Dear Mr President-Elect,

This isn’t going to be easy for either of us.

For me specifically, I am offering advice to a man I deeply distrust with the running of my country, as I don’t think you understand that the Constitution is neither an abstraction, or something for your lawyers to manoeuvre around. Instead, it is the reason for American exceptionalism, the single greatest source of glue binding our far-flung and restless country together.

Moving forward, if you in any way traduce the bedrock of the oldest major constitutional republic in the world, you will find me your unyielding, implacable enemy.

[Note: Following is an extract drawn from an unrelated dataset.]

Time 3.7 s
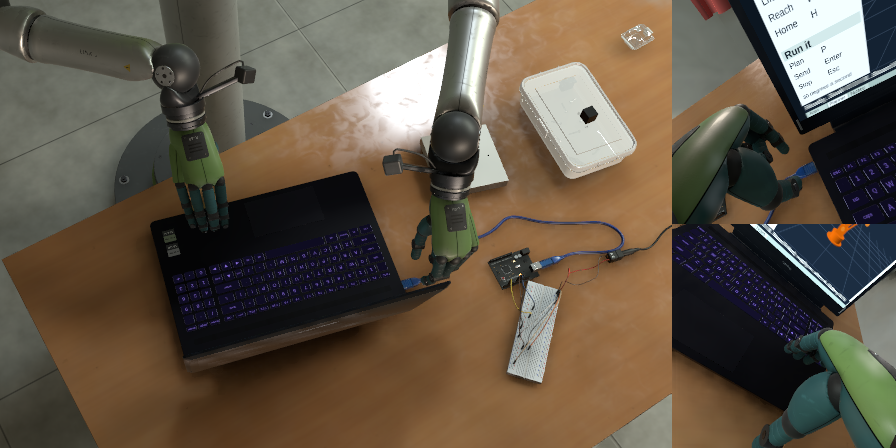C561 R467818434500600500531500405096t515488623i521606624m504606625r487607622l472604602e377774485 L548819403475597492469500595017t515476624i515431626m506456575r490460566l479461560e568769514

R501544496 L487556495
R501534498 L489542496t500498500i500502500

However, I admit to being much impressed by the dignity that both you and President Obama displayed at your meeting, the sense that, despite your deep differences, you were prepared to help each other because you were both Americans first, and partisans second. There has been much too little of that sentiment on both sides during the fraught election just behind us, so I hope to follow your example and to offer foreign policy advice based on your Jacksonian nationalist views to help our country find its rightful place in the new era.

Read more: The world according to Trump: Nationalism now drives US foreign policy

There is a last reason I want to help. Unlike anyone I can remember, you connected with the Springsteen Democrats of the Upper Mid-West, dramatically over-turning decades of Democratic dominance in states like Michigan and Wisconsin.

Perhaps it comes from the days when you worked on your father’s construction crews, but you seemed to understand – and more importantly, to genuinely like – the high-school educated, white lower-middle class that has been utterly forgotten about in Washington for the whole of my adult life. I grew up with these people in Ohio, I have always valued and loved them, and your embrace of them gives me some hope their muted cries for help will at last be heard.

So what to do in foreign affairs? Quite strikingly, the US of today finds itself in precisely the same structural position as the Britain of the late Victorian era, when the great statesman Lord Salisbury bravely constructed a foreign policy that set in motion the salvation of the British Empire for another 50 years and saved London in the pivotal year of 1918 – after Salisbury himself was long dead – when Britain’s cultivated American and Japanese allies rode to its rescue.

The similarities are haunting. Then Britain was first among equals in terms of global power, being easily the most powerful country in the world, even though it was in relative decline as other emerging powers (Germany, the US, Japan) were gaining on it year-on-year.

Read more: Trump’s ambiguous trade policy is a massive opportunity for Britain

Britain was the economic centre of the world, and given its pre-eminent navy the only country that was a power in every region. Also, Britain had a preponderance of the planet’s soft power, the cultural heft that meant its views resounded globally. So the paradox was that Britain was the most powerful country, but was in decided relative decline as others from a lower base gained on it. That is the exact position America finds itself in today.

Salisbury had the insight and the guts to accept the world he lived in, and to craft a policy furthering British nationalism. First, he intellectually made a crusade of rousing the arrogant and out of touch foreign policy elite of his day, angrily and acutely pointing out that decades of easy British dominance had given way to a complex world of many powers.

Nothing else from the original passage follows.